Joshua Naterman Posted July 8, 2012 Share Posted July 8, 2012 Not training is the worst thing you can do.Training too hard is the second worst thing you can do.As long as there is no pain the next day, and your statics produce no increase in pain, you are doing an appropriate volume, but movement is what enhances healing. For your sternum, you will want to do either assisted hollow body dips (band or machine assisted) or even attaching two bands to something or using a cable machine (preferably a freemotion, but it doesn't really matter too much) to progressively do higher rep training. I'm talking about sets that take a minimum of 50s and up to 2 minutes to complete. You have to have primarily lighter training right now, but the tissue NEEDS the mechanical stress of exercise to heal properly.You should understand that you have a ~6 month road to being able to train the way you probably want to, and even then you need to just stay on the path that I am suggesting you start.2-3 sets to failure, good nutrition, and light stretching are what you need. I will suggest that for your chest you move somewhat slowly, 3-4s up and down.While doing that for your chest you should focus on core (hollow hold, curl ups as per BtGB, arch hold), pulling (foot supported rows to failure with good form for horizontal, and pull up/chin up work as well for vertical), wall handstand, and shoulder external rotation work with 30-60s to failure.Do 2-3 sets of these 3x per week.If push ups don't bother you do them too, but be careful and move slowly. Same tempo for everything right now, with no explosive pulls or presses. Constant tension is your goal, don't relax for a split second between reps. It will not be comfortable, but that will be what makes you stronger and helps you heal. Rest times should be 1-3 minutes, whatever feels right. Link to comment Share on other sites More sharing options...

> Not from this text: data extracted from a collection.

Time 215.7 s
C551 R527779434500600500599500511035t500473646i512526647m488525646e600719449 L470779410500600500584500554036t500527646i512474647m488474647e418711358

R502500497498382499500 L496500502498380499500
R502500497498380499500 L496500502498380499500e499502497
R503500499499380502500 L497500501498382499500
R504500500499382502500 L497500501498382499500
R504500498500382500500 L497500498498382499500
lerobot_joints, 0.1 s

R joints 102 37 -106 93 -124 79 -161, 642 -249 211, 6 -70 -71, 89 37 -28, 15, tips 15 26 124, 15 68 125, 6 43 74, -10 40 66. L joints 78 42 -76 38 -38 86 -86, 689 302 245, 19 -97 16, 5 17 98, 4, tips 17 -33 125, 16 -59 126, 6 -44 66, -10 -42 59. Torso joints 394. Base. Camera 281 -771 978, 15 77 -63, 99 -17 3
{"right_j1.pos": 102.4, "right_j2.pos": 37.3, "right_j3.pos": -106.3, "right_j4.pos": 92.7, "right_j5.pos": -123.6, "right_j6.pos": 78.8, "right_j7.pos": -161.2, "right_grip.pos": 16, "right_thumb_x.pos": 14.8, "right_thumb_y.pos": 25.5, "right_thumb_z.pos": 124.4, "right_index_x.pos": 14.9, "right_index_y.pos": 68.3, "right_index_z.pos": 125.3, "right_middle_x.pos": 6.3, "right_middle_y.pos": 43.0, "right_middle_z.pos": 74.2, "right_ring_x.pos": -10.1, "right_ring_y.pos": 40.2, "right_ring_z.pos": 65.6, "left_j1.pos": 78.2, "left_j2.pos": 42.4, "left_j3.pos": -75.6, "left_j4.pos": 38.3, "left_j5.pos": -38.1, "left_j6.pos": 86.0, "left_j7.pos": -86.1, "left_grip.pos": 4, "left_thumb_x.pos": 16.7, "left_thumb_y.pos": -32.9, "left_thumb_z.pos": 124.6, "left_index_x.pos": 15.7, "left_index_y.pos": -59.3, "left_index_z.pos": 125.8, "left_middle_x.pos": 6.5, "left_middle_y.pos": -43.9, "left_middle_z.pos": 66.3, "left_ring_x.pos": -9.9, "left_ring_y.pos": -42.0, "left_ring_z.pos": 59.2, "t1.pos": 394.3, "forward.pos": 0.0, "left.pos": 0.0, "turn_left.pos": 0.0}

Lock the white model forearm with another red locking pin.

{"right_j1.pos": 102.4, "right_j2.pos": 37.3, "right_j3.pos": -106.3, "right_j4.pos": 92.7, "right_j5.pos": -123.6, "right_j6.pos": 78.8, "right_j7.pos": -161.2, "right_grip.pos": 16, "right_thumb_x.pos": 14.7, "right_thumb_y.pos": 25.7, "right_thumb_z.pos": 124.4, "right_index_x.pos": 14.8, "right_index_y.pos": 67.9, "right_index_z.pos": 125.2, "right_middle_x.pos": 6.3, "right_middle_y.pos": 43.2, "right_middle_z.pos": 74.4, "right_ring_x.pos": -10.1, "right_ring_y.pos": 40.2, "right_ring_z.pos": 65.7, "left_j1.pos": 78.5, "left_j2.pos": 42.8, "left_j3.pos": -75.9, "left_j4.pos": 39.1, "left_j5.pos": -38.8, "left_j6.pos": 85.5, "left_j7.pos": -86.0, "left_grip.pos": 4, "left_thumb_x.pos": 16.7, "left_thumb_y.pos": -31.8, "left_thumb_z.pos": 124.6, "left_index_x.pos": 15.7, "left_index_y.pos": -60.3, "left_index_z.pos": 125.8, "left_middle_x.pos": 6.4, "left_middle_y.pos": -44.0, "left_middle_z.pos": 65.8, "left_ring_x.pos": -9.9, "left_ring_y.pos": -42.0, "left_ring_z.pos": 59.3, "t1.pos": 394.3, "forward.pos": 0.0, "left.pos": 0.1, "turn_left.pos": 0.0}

Andreas Magneshaugen Ullerud Posted July 22, 2012 Share Posted July 22, 2012 I finally helped me getting rid of my sternum strain was actually ring push-ups controlled where i squeeze my chest together at the top of each repetition. Maybe it can be for some help when you get to the point you are able do ring push-ups again. Try it if you feel like it. Link to comment Share on other sites More sharing options...
Hawky Posted August 26, 2012 Author Share Posted August 26, 2012 I really appreciate your replies guys. I've been following Joshua's advice quite closely and have now got to a stage where I'm able to perform a standard push up again without any pain, still a long way to go but I'm getting there. Thanks again for your help Link to comment Share on other sites More sharing options...
Joshua Naterman Posted August 31, 2012 Share Posted August 31, 2012 I really appreciate your replies guys. I've been following Joshua's advice quite closely and have now got to a stage where I'm able to perform a standard push up again without any pain, still a long way to go but I'm getting there. Thanks again for your help Once those push ups have felt good for some reasonable volume, you should certainly try to transition slowly into some ring push ups.My preferred method for this would be to literally do just one rep each workout the first week, and if everything is ok then do two reps the second week, and so on until you are doing 10 xr push ups in a row with no pain. At that point you should be ok adding in a second set with 3-4 reps, and then add 1-2 reps per week. When you've got 2 sets of 10 reps I'd go for three. From there it's really just BtGB as usual!Keep up the good work! Link to comment Share on other sites More sharing options...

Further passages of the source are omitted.